CODE#1^DESCRIPTION^CODE#2^NOTES
NN-110^an info of NN-001^BRY234^some notes
NN-111^1st line data
2nd line data
3rd line data^BRT345^another notes
NN-112^description of NN-112^BBC23^multiline
notes blah
blah
blah
NN-113^info info^MNO12^some notes here

How do I parse so I can insert them in the database, e.g. MySQL/Access?

Perhaps there are an advanced scripting language can do this easily.

Thanks
 
A

Ara.T.Howard

I thought I ask the scripting guru about the following.

I have a file containing records of data with the following format(first
column is the label):

CODE#1^DESCRIPTION^CODE#2^NOTES
NN-110^an info of NN-001^BRY234^some notes
NN-111^1st line data
2nd line data
3rd line data^BRT345^another notes
NN-112^description of NN-112^BBC23^multiline
notes blah
blah
blah
NN-113^info info^MNO12^some notes here

How do I parse so I can insert them in the database, e.g. MySQL/Access?
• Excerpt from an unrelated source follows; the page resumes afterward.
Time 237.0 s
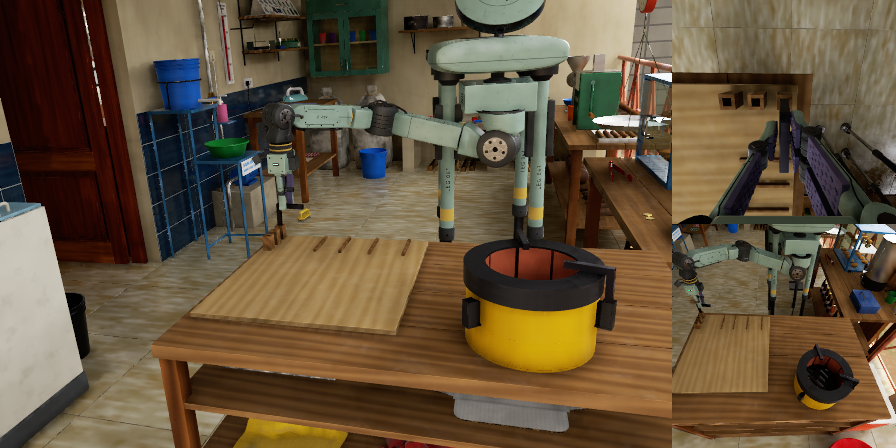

Perhaps there are an advanced scripting language can do this easily.

ruby is one of the more advanced :)

~/eg/ruby > cat ./parse.rb

#!/usr/bin/env ruby

txt = <<-txt
CODE#1^DESCRIPTION^CODE#2^NOTES
NN-110^an info of NN-001^BRY234^some notes
NN-111^1st line data
2nd line data
3rd line data^BRT345^another notes
NN-112^description of NN-112^BBC23^multiline
notes blah
blah
blah
NN-113^info info^MNO12^some notes here
txt


pat = %r{([^^]+)\^([^^]+)\^([^^]+)\^([^^]+)\n}mox
tuples = txt.scan pat

tuples.map{|tuple| p tuple}


~/eg/ruby > ./parse.rb

[" CODE#1", "DESCRIPTION", "CODE#2", "NOTES"]
[" NN-110", "an info of NN-001", "BRY234", "some notes"]
[" NN-111", "1st line data\n 2nd line data\n 3rd line data", "BRT345", "another notes"]
[" NN-112", "description of NN-112", "BBC23", "multiline\n notes blah\n blah\n blah"]
[" NN-113", "info info", "MNO12", "some notes here"]

-a
====================================
| Ara Howard
| NOAA Forecast Systems Laboratory
| Information and Technology Services
| Data Systems Group
| R/FST 325 Broadway
| Boulder, CO 80305-3328
| Email: (e-mail address removed)
| Phone: 303-497-7238
| Fax: 303-497-7259
| The difference between art and science is that science is what we understand
| well enough to explain to a computer. Art is everything else.
| -- Donald Knuth, "Discover"
| ~ > /bin/sh -c 'for lang in ruby perl; do $lang -e "print \"\x3a\x2d\x29\x0a\""; done'
====================================
 
P

Paulus Magnus

Artco News said:
I thought I ask the scripting guru about the following.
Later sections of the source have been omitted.